Так проходят дни жизни в Риме. Их трудно считать, и они текут легкой чередой, образуя недели, месяцы, годы. Какая убаюкивающая сила должна быть в этой жизни, оправдывающейся одним скользящим впечатлением, мелькнувшим образом, — утренним силуэтом Сорактэ, увиденным с Понте Маргерита, трепещущими в полуденном свете очертаниями ряда далеких пиний за виллой Памфили. С каждым таким видением странным образом крепнут нити, привязывающие нашу судьбу к судьбе этого удивительного города.

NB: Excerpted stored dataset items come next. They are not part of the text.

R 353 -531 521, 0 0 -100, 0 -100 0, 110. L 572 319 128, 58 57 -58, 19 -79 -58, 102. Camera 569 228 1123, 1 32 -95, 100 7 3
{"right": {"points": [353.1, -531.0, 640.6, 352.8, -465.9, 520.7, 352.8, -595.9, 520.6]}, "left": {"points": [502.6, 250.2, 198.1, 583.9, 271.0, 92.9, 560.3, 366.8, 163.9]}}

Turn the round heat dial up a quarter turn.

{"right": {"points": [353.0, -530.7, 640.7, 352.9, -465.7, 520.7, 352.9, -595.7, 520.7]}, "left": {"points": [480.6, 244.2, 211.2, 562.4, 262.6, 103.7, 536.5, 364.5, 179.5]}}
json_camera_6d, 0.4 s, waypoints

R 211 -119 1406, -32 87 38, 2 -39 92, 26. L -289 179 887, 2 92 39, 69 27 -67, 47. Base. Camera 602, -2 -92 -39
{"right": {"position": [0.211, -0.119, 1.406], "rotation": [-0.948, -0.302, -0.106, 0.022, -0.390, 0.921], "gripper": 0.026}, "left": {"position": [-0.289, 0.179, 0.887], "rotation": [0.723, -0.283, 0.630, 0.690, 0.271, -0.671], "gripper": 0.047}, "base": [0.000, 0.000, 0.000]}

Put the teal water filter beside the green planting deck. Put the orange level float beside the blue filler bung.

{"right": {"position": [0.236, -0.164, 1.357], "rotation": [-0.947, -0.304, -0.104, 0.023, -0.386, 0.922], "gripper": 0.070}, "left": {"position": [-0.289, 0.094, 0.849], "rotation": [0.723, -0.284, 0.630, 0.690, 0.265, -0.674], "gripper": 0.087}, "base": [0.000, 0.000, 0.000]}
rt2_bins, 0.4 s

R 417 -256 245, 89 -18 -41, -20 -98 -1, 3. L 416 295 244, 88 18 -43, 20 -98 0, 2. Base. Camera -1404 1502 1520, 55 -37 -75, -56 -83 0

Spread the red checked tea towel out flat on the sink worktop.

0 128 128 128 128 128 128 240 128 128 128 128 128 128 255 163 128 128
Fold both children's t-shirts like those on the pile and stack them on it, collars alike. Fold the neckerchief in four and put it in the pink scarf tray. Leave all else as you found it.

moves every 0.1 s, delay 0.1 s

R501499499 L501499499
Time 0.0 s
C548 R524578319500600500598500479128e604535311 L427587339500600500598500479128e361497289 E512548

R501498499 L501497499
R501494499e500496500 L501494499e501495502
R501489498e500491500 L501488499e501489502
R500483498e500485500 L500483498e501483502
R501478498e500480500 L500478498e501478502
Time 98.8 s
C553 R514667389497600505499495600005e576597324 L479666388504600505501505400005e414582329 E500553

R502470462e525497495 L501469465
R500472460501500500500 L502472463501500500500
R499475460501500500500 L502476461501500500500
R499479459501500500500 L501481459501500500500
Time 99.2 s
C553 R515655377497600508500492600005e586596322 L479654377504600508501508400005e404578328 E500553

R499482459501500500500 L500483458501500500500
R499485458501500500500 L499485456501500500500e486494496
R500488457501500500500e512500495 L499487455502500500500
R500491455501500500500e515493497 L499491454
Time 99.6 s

Интерес к Риму не слабеет никогда, и нет пределов для внимания, устремленного к мельчайшим чертам и подробностям его облика. Чувствами, которые он внушает, нельзя насладиться досыта. «Чтобы подняться на высоту этих чувств, — пишет Стендаль, — надо долго любить и знать Рим. Юноша, который никогда еще не встречался с несчастием, не поймет их». И в другом месте своих «Прогулок по Риму» он называет радость, которую дает испытывать Рим, «грустной радостью меланхолических сердец». Рим дорог тем, что в нем так прекрасно и так печально. Здесь все проникнуто важным раздумьем свершения, свободным от утомляющей суеты действия. Формы жизни найдены и много раз повторены в веках. Материальное значение вещей изжито, освобождена их духовная сущность. Все, на чем останавливается здесь взор, — гробницы, но так долго обитала здесь смерть, что этот старейший и царственнейший из ее домов стал, наконец, самим домом бессмертия.

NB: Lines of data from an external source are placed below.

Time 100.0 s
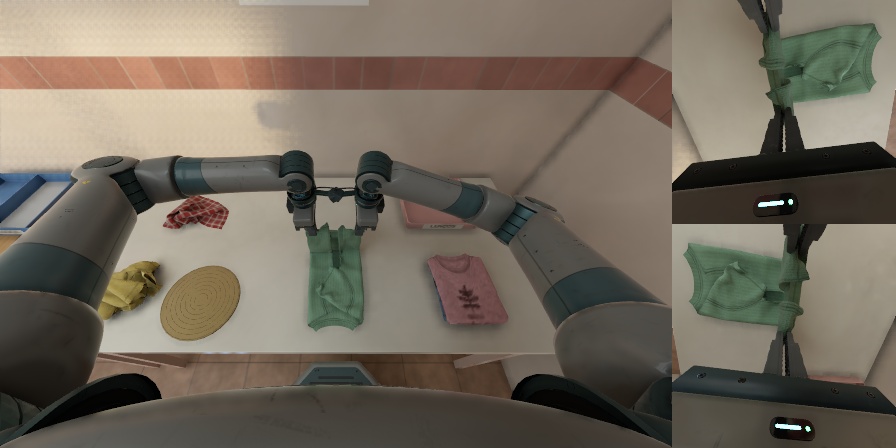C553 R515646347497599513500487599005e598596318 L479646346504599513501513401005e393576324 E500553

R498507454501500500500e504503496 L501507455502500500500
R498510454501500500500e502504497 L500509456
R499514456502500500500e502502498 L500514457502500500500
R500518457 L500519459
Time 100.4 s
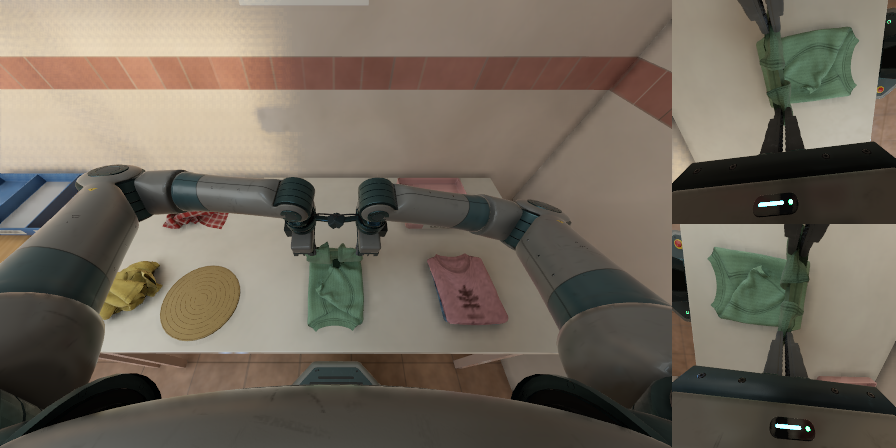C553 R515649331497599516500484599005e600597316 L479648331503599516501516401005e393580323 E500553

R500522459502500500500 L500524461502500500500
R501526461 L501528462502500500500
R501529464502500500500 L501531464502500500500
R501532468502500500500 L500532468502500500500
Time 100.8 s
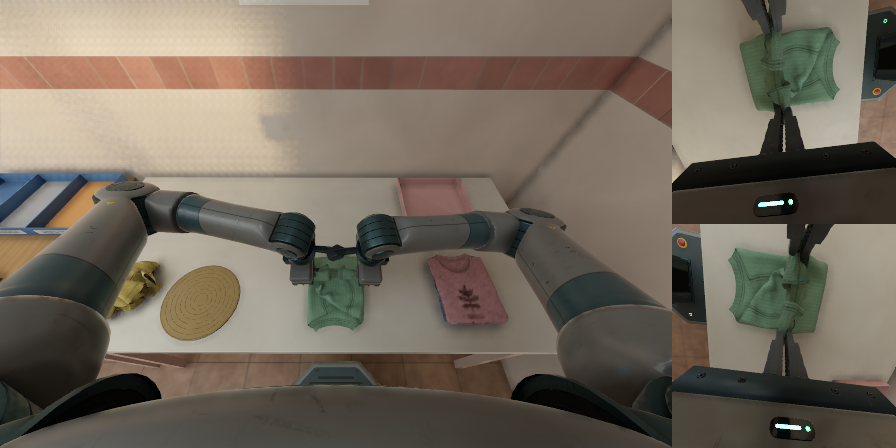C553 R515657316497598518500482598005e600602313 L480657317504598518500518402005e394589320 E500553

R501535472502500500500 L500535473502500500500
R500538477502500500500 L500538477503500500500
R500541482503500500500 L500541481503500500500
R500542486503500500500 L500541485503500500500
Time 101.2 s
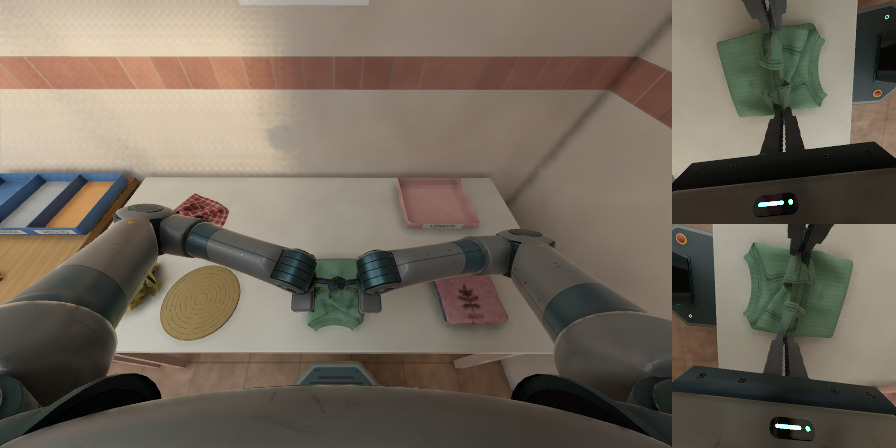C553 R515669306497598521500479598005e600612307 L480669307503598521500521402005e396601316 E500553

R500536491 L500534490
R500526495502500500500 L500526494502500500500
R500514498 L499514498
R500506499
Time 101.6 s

Так проходят дни, и вот наступает день разлуки с Римом. «Когда приблизился мой отъезд, — писал Гете, — я стал испытывать особенного рода горе. Когда без всякой надежды на возвращение приходится расставаться с этой столицей мира, гражданином которой удалось быть на некоторое время, тогда в душе поднимается чувство, не находящее слов для выражения. Никто не может понять его, если не испытал его сам». Чтобы осталась надежда еще раз увидеть Рим, надо проститься с ним по старинному обычаю путешественников — бросить монету в фонтан Треви и напиться оттуда воды. Никогда маленькая площадь Треви не кажется такой прекрасной и оживленной, как в этот последний вечер. Солнце уже садится; отряд карабинеров возвращается с музыкой из караула на Квиринале, и сопровождающая его толпа любопытных смешивается с толпой, выходящей после вечерней службы из церкви Санти-Винченцо Анастазо. Из ее открытых дверей пахнет ладаном, воском и цветами, в темной ее глубине видны горящие перед алтарем свечи. В последний раз взгляд обращается к ее элегантным тройным колоннам, каменным гирляндам и волютам барокко. Безмерно счастливым хочется назвать в эту минуту римский люд, заполняющий площадь, ибо ничто не мешает ему жить под этим небом Рима. Взор тонет в его вечерней синеве, которая кажется еще более глубокой рядом с пылающим в рассеянном свете красным домом, направо от фонтана. Только в Риме и Венеции встречаются дома, окрашенные так сильно и нежно. Вместе с наступающей темнотой толпа понемногу растекается по узким улицам, ведущим к Корсо или Квириналу. Появляется небольшое общество молодых иностранок, пришедших совершить тот же обряд расставания с Римом. Они смеются и бросают уже невидимые в темноте монеты. А затем наступает и наша очередь. Мы спускаемся к бассейну; близкий отсюда гул каскадов кажется прощальным, и водяная пыль, оседающая на лице, вызывает легкую дрожь. Какие-то человеческие существа, расположившиеся на ночлег в нишах ограды, копошатся там смутно; их голоса похожи на трубный и хриплый голос тритонов. Серебряная монета блестит на миг и исчезает под черной поверхностью. Зачерпнутая рукой из боковой струи вода успевает омочить губы, вкус ее свеж и сладок. Когда мы выходим на площадь, мне видно в желтом свете, льющемся из окон остерии, как печально твое лицо, милый друг, как даже воды Треви, сулящие скорое возвращение, не успокоили тоски от этой разлуки с Римом, — тоски, которая будет преследовать повсюду вдали от Рима.
Античное
Проезд вокруг стен собора Святого Петра, ведущий к садам Ватикана и к Бельведеру, является большую часть дня одним из самых тихих мест в Риме. В послеполуденные часы здесь можно встретить разве только быстро пробегающего священника в блестящей черной шляпе или процессию молодых семинаристов, нарушающих тишину пьяцца делла Сагрестия топотом своих казенных башмаков. Они проходят, и площадь снова погружается в дремоту, безлюдная, нагретая солнцем, прислушивающаяся сквозь одолевающий ее сон к говору тонкой струи, льющейся в почерневший саркофаг.